I removed old libpcap RPM and installed patched version of libpcap. I
found the pached version in RPM format here:
http://www.shaftnet.org/~pizza/software/ 

#rpm -e libpcap 
#rpm -i libpcap-0.7.1-1prism.i386.rpm 
#rpm -i libpcap-devel-0.7.1-1prism.i386.rpm 
#rpm -i libpcap-static-0.7.1-1prism.i386.rpm 

Then I compiled ethereal from the sources and installed it. 
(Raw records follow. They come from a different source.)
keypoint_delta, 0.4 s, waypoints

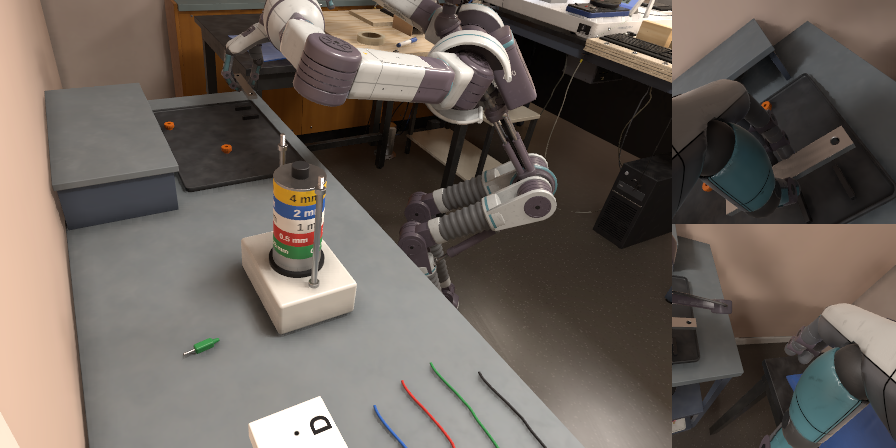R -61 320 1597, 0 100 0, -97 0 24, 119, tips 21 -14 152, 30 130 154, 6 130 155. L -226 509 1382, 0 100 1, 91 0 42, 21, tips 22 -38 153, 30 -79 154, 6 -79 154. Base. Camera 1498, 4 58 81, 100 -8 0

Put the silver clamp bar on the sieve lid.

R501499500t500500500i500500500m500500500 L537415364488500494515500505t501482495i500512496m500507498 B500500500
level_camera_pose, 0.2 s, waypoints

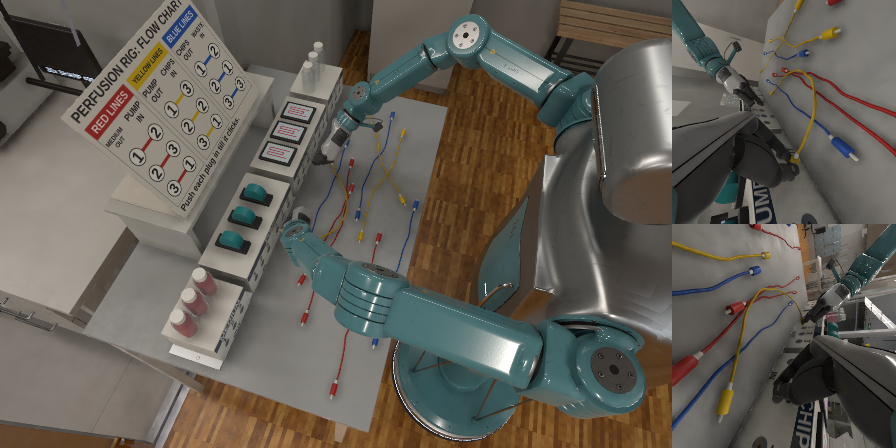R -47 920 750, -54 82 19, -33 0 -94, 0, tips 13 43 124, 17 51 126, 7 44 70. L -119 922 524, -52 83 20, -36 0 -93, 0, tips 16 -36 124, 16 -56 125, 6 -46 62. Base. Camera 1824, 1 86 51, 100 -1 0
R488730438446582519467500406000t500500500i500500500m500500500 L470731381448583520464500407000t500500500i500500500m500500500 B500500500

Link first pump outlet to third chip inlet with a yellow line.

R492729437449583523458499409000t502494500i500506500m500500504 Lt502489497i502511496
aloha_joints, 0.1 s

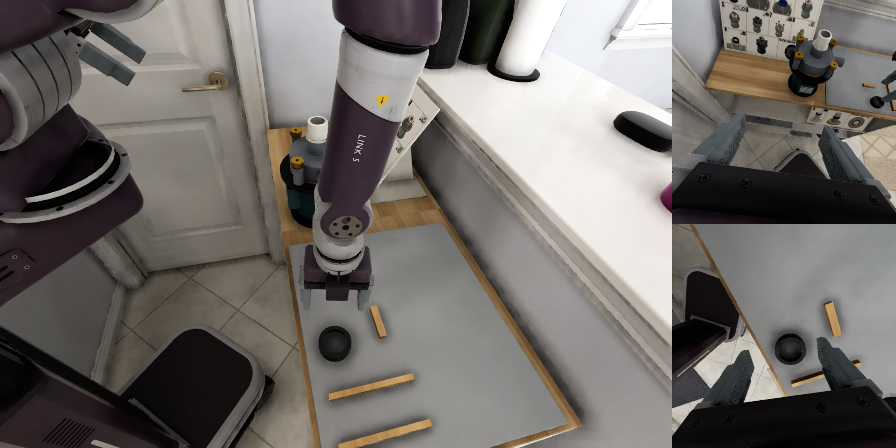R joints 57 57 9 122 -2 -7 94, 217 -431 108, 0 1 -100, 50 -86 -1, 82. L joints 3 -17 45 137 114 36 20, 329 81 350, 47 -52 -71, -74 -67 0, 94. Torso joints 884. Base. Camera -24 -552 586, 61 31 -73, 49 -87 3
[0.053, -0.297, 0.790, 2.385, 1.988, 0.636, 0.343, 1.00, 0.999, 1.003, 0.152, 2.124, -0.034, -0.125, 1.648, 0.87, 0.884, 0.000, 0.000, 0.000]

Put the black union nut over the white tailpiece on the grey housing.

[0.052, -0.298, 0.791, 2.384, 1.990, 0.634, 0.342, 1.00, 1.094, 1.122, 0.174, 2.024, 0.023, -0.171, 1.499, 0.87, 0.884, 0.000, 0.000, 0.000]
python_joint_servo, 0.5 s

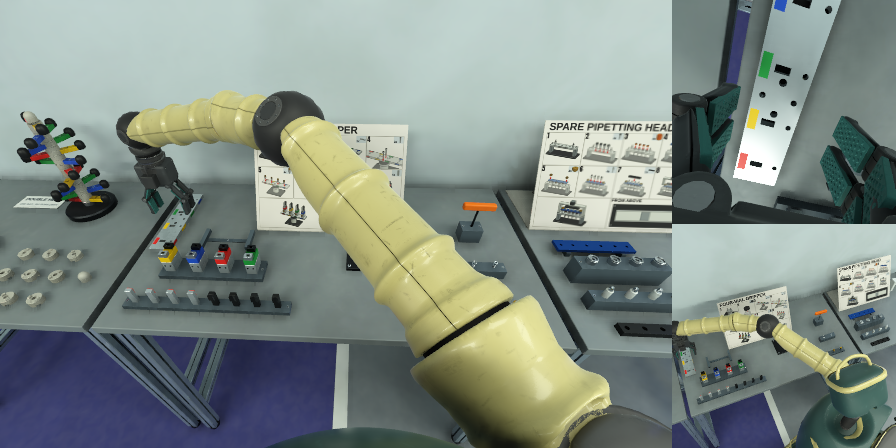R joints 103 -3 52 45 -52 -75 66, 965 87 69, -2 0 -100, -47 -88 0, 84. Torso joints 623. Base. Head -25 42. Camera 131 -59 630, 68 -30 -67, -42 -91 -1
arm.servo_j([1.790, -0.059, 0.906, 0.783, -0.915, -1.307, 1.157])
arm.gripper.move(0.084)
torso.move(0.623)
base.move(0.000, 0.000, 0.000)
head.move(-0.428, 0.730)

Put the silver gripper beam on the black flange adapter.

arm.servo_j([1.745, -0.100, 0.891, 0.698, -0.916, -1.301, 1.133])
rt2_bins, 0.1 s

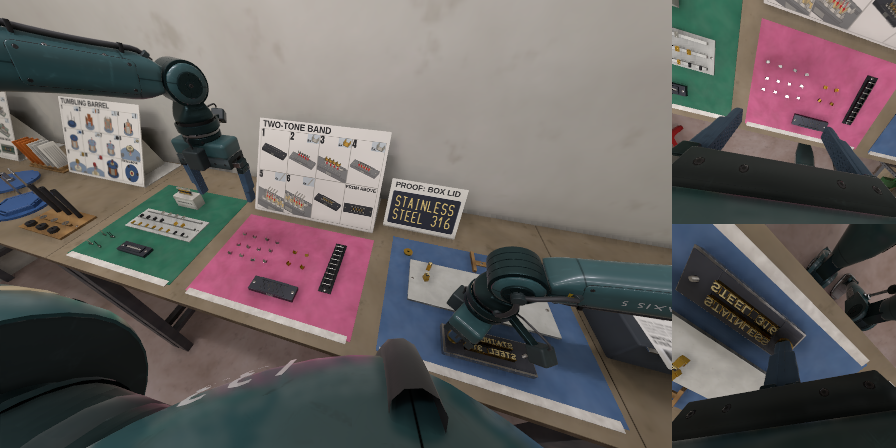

I put my card into rfmon mode: 

#echo "Mode: r" > /proc/driver/aironet/eth0/Config 
#echo "Mode: y" > /proc/driver/aironet/eth0/Config 

Then I brought up the wifi interface: 

/sbin/ifconfig wifi0 up 

Then I start ethereal and select the eth0 interface and all I can see is
normal 802.3 packets from my LAN, that's all. I can see no beacon frames
at all. If it worked, I would immediatly see beacon frames, is that
right ? 


Could you please tell me what's wrong ? 

Thank you. 


Information on configuration 
---------------------------- 

Configuration of interfaces before passing the card in rfmon mode: 

#ifconfig 
eth0 Link encap:Ethernet HWaddr 00:40:96:35:CC:1D 
inet addr:172.30.1.99 Bcast:172.30.255.255 Mask:255.255.128.0 
UP BROADCAST RUNNING MULTICAST MTU:1500 Metric:1 
RX packets:0 errors:1 dropped:0 overruns:0 frame:1 
TX packets:0 errors:0 dropped:0 overruns:0 carrier:0 
collisions:0 txqueuelen:100 
RX bytes:0 (0.0 b) TX bytes:0 (0.0 b) 
Interrupt:3 Base address:0x100 

lo Link encap:Local Loopback 
inet addr:127.0.0.1 Mask:255.0.0.0 
UP LOOPBACK RUNNING MTU:16436 Metric:1 
RX packets:128 errors:0 dropped:0 overruns:0 frame:0 
TX packets:128 errors:0 dropped:0 overruns:0 carrier:0 
collisions:0 txqueuelen:0 
RX bytes:8324 (8.1 Kb) TX bytes:8324 (8.1 Kb) 

Part of kernel messages: 
#dmesg 
cs: IO port probe 0x0c00-0x0cff: clean. 
cs: IO port probe 0x0100-0x04ff: excluding 0x200-0x207 0x220-0x22f
0x330-0x337 0x378-0x37f 0x388-0x38f 0x398-0x39f 0x4d0-0x4d7 
cs: IO port probe 0x0a00-0x0aff: clean. 
cs: memory probe 0xa0000000-0xa0ffffff: clean. 
airo: Doing fast bap_reads 
airo: MAC enabled eth0 0:40:96:35:cc:1d 
eth0: index 0x05: Vcc 5.0, Vpp 5.0, irq 3, io 0x0100-0x013f 

Config of interfaces after passing into rfmon mode and bringing up the
wifi0 : 
#ifconfig 
eth0 Link encap:Ethernet HWaddr 00:40:96:35:CC:1D 
inet addr:172.30.1.99 Bcast:172.30.255.255 Mask:255.255.128.0 
UP BROADCAST RUNNING MULTICAST MTU:1500 Metric:1 
RX packets:0 errors:0 dropped:0 overruns:0 frame:0 
TX packets:0 errors:0 dropped:0 overruns:0 carrier:0 
collisions:0 txqueuelen:100 
RX bytes:0 (0.0 b) TX bytes:0 (0.0 b) 
Interrupt:3 Base address:0x100 

lo Link encap:Local Loopback 
inet addr:127.0.0.1 Mask:255.0.0.0 
UP LOOPBACK RUNNING MTU:16436 Metric:1 
RX packets:128 errors:0 dropped:0 overruns:0 frame:0 
TX packets:128 errors:0 dropped:0 overruns:0 carrier:0 
collisions:0 txqueuelen:0 
RX bytes:8324 (8.1 Kb) TX bytes:8324 (8.1 Kb) 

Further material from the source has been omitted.